If the Sun's center is the location of highest temperature and highest density, it might not surprise you that the center is where the Sun's thermonuclear fusion power source is located. At temperatures in excess of 10 million degrees, as in the center of the Sun where the temperature is nearly 16 million degrees, hydrogen atoms combine to make helium atoms in a thermonuclear reaction called the proton-proton chain.
As shown in the figure below, three principal steps define this process. First, two hydrogen atoms combine to create a deuterium isotope, a neutrino, and a positron. A deuterium isotope is simply a hydrogen atom with an extra neutron in its nucleus, a neutrino is a nearly massless particle that escapes the Sun quickly, and a positron is a subatomic particle that quickly annihilates by colliding with a nearby electron, releasing a gamma ray. In the second step, the deuterium isotope combines with another hydrogen atom that creates a helium-3 isotope and another gamma ray. The helium-3 isotope has one neutron less than the more familiar helium-4 atom that has two neutrons. Finally, two helium-3 isotopes combine to make a stable helium-4 atom and release two hydrogen atoms in the process that can be used again and again. This process accounts for the vast majority of the Sun's energy output.
Energy Transport Inside the Sun
Once energy leaves the Sun's core, it takes a very long time for the energy, in the form of gamma rays released in the proton-proton chain, to make its way 696,000 km out to the photosphere. As gamma-ray photons are released, they do not travel very far before colliding with a nearby ion. When they bounce off that ion, they may or may not move in a direction pointing outward before they collide with yet another ion. The result is that it can take nearly a million years for photons to make their way out of the Sun.
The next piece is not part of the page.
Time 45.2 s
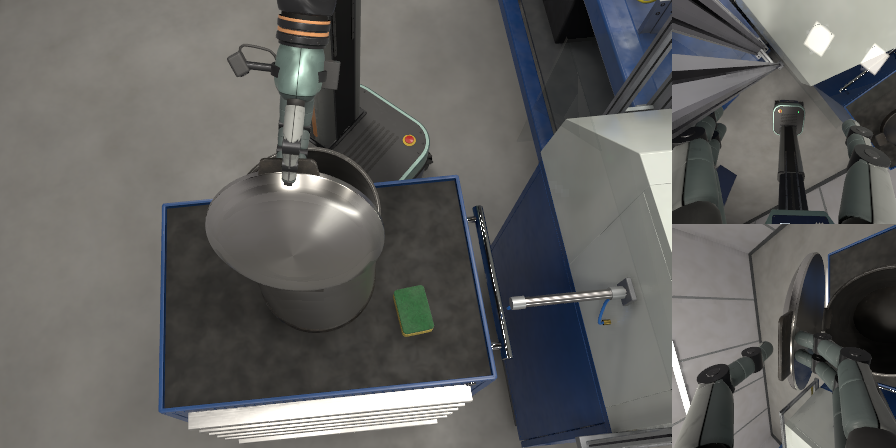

Because the density is highest in the inner half of the Sun, collisions among ions and photons increase the temperature. This energy escapes the core through the process of radiative transfer by transferring energy to the more distant and cooler regions. At larger distances from the core, the Sun's density is considerably less, and a different energy transfer process takes place. Hotter regions expand and then float towards the photosphere because they are less dense. The overlying cooler regions then sink towards the center, and the process repeats itself. This churning motion where hot material moves upward and cooler material sinks is called convection. The result is that there are three distinct regions to the Sun's interior: the core where thermonuclear fusion is taking place, the radiative zone where energy is transferred via radiative transfer, and the outer convective envelope where material is actually moving up and down in circular cells.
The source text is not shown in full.